Путешествие в Россию - страница 58
Петербург выступает в оде в двух планах: как центр философских знаний, наук и искусств России, созданный монаршей волей среди болот, поросших камышом и знакомых прежде лишь рыбакам, и как город русской славы, «родина Героев».[575] Этот «царский город» славен своими боевыми победами, и Альгаротти вспоминает традицию вывешивать трофейные знамена в главном храме города — Петропавловском соборе, традицию, существовавшую начиная с 1710 г., когда в еще деревянной церкви были вывешены шведские знамена после взятия Петром I Выборга. В Петропавловском соборе хранились также ключи от городов и крепостей, взятых русскими во время войн со Швецией и Турцией в XVIII в. Альгаротти упоминает о турецких знаменах, завоеванных в Русско-турецкой войне 1735–1739 гг. Однако в первом издании оды (1739) говорилось не о турецких, а о «фракийских стягах». Вращаясь в придворных кругах Англии и Пруссии, Альгаротти проявил осторожность: прямо не называя Турцию, он указывает на Фракию, завоеванную Османской империей в XV в., понимая, что Фракия в Европе в XVIII в. ассоциировалась с Турцией. Вернувшись в конце жизни в Италию, Альгаротти переработал текст оды, и в новом издании (1757) речь идет уже о турецких знаменах. Эти знамена, отмечает Альгаротти, «русский Марс в твоем развесил храме».[576] «Русский Марс» — Петр I, а храм, где царит «священная Слава», — главный собор Петербурга, который хранит память о военной славе России и воплощает идею преемственности «прошлого» (эпоха Петра Великого) и «настоящего» (время Анны Иоанновны).

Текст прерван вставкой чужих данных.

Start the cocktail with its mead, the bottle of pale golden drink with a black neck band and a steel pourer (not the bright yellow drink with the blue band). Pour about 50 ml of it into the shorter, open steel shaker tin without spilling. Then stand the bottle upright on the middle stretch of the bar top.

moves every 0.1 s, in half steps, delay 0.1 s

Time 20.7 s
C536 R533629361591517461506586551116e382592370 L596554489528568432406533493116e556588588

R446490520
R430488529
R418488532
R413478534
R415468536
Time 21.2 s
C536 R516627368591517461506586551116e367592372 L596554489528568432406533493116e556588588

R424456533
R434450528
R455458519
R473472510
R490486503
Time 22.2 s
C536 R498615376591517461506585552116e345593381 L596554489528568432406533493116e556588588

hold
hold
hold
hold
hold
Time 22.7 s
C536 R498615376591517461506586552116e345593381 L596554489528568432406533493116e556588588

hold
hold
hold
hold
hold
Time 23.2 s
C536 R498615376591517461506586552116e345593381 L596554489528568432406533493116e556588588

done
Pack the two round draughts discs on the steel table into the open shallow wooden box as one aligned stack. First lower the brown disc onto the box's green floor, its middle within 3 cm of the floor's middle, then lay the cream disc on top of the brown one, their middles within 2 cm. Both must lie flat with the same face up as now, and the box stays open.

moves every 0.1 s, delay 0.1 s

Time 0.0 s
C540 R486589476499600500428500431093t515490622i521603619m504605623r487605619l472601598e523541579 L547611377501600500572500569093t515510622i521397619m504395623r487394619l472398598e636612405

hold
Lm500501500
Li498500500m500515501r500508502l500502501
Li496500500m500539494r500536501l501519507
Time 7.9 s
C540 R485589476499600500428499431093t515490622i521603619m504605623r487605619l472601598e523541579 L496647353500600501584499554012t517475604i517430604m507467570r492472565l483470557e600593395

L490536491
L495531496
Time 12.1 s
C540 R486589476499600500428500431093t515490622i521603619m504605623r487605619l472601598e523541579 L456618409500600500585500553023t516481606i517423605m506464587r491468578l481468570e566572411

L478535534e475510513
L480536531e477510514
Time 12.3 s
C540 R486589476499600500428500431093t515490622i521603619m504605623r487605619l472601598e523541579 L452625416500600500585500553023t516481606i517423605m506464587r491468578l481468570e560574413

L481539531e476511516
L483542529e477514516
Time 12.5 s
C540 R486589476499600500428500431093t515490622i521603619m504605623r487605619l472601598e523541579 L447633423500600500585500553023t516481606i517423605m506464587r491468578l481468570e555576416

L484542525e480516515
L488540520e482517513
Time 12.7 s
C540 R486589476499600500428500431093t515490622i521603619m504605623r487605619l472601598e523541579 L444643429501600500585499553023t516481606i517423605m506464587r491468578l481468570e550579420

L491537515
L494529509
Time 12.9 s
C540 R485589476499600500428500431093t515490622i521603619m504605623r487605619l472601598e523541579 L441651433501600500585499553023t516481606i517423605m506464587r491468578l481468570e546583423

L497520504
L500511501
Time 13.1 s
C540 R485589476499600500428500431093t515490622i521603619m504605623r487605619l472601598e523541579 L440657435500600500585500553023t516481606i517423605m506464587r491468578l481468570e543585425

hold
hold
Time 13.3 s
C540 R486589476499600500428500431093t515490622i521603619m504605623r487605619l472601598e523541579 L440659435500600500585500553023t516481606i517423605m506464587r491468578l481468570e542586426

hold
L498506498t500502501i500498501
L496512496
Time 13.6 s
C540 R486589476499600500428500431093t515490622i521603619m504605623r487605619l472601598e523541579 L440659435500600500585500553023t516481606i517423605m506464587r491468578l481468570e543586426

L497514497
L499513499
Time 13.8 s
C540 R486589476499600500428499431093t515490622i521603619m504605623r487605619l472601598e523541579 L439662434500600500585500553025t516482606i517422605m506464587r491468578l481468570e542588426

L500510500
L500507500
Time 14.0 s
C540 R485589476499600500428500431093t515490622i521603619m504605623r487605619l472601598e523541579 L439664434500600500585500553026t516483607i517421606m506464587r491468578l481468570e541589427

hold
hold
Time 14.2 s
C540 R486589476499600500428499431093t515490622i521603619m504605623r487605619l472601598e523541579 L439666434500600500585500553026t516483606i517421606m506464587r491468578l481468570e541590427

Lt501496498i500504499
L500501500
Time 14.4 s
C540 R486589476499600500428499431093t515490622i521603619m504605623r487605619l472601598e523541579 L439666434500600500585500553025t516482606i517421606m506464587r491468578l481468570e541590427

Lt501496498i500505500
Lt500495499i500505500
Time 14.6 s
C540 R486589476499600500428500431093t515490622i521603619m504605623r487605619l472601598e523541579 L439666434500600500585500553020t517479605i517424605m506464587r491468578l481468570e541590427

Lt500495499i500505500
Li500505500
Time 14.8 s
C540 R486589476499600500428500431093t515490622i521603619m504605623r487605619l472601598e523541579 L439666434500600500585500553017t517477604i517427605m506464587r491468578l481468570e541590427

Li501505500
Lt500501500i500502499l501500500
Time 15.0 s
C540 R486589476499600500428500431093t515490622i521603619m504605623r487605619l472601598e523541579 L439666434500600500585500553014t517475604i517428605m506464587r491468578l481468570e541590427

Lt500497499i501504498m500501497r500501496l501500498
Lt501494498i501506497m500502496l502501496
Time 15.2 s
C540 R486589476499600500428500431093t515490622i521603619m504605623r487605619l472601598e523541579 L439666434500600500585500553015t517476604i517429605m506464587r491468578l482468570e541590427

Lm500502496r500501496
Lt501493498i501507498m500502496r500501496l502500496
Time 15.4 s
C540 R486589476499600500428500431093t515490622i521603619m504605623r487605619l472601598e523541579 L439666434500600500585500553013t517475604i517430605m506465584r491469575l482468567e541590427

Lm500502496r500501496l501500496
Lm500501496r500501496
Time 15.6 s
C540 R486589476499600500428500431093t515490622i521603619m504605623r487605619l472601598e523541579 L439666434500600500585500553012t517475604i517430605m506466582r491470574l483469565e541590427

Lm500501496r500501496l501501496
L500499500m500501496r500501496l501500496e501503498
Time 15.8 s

Альгаротти завершает оду на той же торжественной ноте, с которой он ее начал: Истина пробудила его голос, и на невских просторах он славит русскую императрицу. Ода написана одиннадцатисложным нерифмованным стихом. В этом отношении итальянский литератор выступил в известной степени новатором, как и А. Кантемир, стремившийся распространить в русской поэзии белый стих.[577] В жарких спорах, которые велись в Италии между защитниками рифмы и сторонниками нерифмованных стихов, Альгаротти принял сторону последних. Белый стих представлялся его последователям, в числе которых были известные в то время поэты Карло Инноченцо Фругони и Саверио Беттинелли, более героическим и стоявшим ближе к античной поэзии, и Альгаротти предпочел его, полагая, что он в большей степени отвечает его замыслу.[578]
Выход в свет оды, сброшюрованной с «Ньютонизмом для дам», получил отклик в переписке Альгаротти и Кантемира. В письме к Кантемиру (к тому времени уже послу России во Франции) итальянский литератор сообщал, что, по сведениям из Венеции, книга уже напечатана и что он распорядился отослать один экземпляр своему русскому другу, а другой просил его «преподнести» Анне Иоанновне. Альгаротти отмечал, что ода — знак «глубокого восхищения» могущественной русской императрицей, которая являет собой «пример для всей Вселенной». Шутливо называя оду «скромным бумагомаранием» («questa povera opera d’inchiostro»), Альгаротти надеется, что она все же придется по душе Кантемиру, а «философия и музы встретят благосклонный прием» в России.[579] В ответном письме Кантемир уверял Альгаротти, что отправил в Петербург его книгу и свой перевод «О свете» и обещал сообщить ему о впечатлении, какое они будут иметь при дворе.[580] Однако о судьбе перевода Кантемира ничего не известно, он считается утраченным.
Наиболее интересным и известным литературным произведением Альгаротти, получившим европейское признание, является книга «Путешествие в Россию». Первоначально Альгаротти назвал свое сочинение «Письма о России. Очерк».[581] Оно вышло в свет без имени автора. По-видимому, Альгаротти хотел узнать реакцию читателей на критические высказывания о России. Во втором издании 1763 г. имени автора нет на титульном листе, но Альгаротти подписал посвящение участнику Семилетней войны герцогу Фердинанду Брауншвейгскому (1721–1792), в котором говорилось: «Эта книжечка дает представление о положении народа, который в настоящее время играет столь значительную роль в судьбе Европы, и в ней описывается знаменитая война, которую он вел с Турецкой империей».